Division of Retirement in a Divorce in North Dakota
In North Dakota, the division of retirement benefits in a divorce is governed by the North Dakota Century Code. The court is tasked with making an equitable distribution of the property and debts of the parties, which includes retirement benefits. The division of retirement benefits is a complex process that involves a careful analysis of the parties’ financial circumstances, the nature of the retirement benefits, and other relevant factors.
Legal Framework for Division of Retirement Benefits
According to North Dakota Century Code 14-05-24, when a divorce is granted, the court shall make an equitable distribution of the property and debts of the parties. This includes retirement benefits.

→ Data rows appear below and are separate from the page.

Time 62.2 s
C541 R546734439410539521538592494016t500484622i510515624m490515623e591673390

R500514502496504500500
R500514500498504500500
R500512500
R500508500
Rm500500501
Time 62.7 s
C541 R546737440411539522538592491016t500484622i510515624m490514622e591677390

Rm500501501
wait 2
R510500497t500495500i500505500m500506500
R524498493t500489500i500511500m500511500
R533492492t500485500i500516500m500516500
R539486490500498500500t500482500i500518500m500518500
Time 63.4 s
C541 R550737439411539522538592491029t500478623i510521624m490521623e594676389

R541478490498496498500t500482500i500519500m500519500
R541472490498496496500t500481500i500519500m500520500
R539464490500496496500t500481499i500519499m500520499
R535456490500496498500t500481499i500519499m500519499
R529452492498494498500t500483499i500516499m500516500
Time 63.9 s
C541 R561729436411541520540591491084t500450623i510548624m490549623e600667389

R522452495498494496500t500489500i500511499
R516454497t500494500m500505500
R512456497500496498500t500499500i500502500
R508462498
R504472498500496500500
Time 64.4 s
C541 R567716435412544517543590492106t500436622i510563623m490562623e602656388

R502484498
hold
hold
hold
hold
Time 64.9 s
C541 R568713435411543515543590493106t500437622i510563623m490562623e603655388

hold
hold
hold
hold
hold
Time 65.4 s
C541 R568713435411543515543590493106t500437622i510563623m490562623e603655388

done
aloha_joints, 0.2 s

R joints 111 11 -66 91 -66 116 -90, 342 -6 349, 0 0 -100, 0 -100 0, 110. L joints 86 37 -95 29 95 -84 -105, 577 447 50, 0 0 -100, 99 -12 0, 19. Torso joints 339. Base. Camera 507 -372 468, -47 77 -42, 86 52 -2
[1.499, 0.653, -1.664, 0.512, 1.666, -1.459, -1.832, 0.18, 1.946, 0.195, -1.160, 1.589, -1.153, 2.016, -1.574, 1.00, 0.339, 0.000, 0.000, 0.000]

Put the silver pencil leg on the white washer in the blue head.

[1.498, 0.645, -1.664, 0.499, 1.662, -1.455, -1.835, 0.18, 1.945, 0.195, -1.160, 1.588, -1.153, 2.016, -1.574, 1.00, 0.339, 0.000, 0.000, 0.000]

The valuation date for marital property and debt is either the date mutually agreed upon between the parties or, if the parties do not mutually agree upon a valuation date, sixty days before the initially scheduled trial date.
If there is a substantial change in value of an asset or debt between the date of valuation and the date of trial, the court may adjust the valuation of that asset or debt as necessary to effect an equitable distribution. The court is required to make specific findings that another date of valuation is fair and equitable.
Factors Considered in Division of Retirement Benefits
The court considers several factors when dividing retirement benefits in a divorce. According to North Dakota Century Code 14-05-24.1, these factors include:
- The respective ages of the parties, the ability of the parties to earn a living, the effect of the spousal support award, and the time of the application for retirement;
- The degree and duration of the economic dependency of the recipient upon the payor during the marriage;
- Whether the recipient has foregone, relinquished, or otherwise sacrificed claims, rights, or property in exchange for a more substantial or longer spousal support award;
- The duration or amount of spousal support already paid;
- The health of the parties at the time of the retirement application;
- Assets of the parties at the time of the retirement application;
- Sources of income, both earned and unearned, of the parties, including whether the payor spouse intends to continue employment;
- The ability of the recipient to have saved adequately for retirement; and
- Any other factors the court deems relevant.
Special Considerations for Government Pensions
If one party to the divorce is covered by the civil service retirement system or other government pension system in lieu of social security and is not entitled to receive full social security benefits, the court shall compute what the present value of the social security benefits would have been to the party with the government pension during the covered period and subtract that amount from the value of the government pension in order to determine the government pension’s marital portion (North Dakota Century Code 14-05-24).
In conclusion, the division of retirement benefits in a divorce in North Dakota is a complex process that requires a careful analysis of the parties’ financial circumstances, the nature of the retirement benefits, and other relevant factors. The court’s goal is to achieve an equitable distribution of the marital property and debts, including retirement benefits.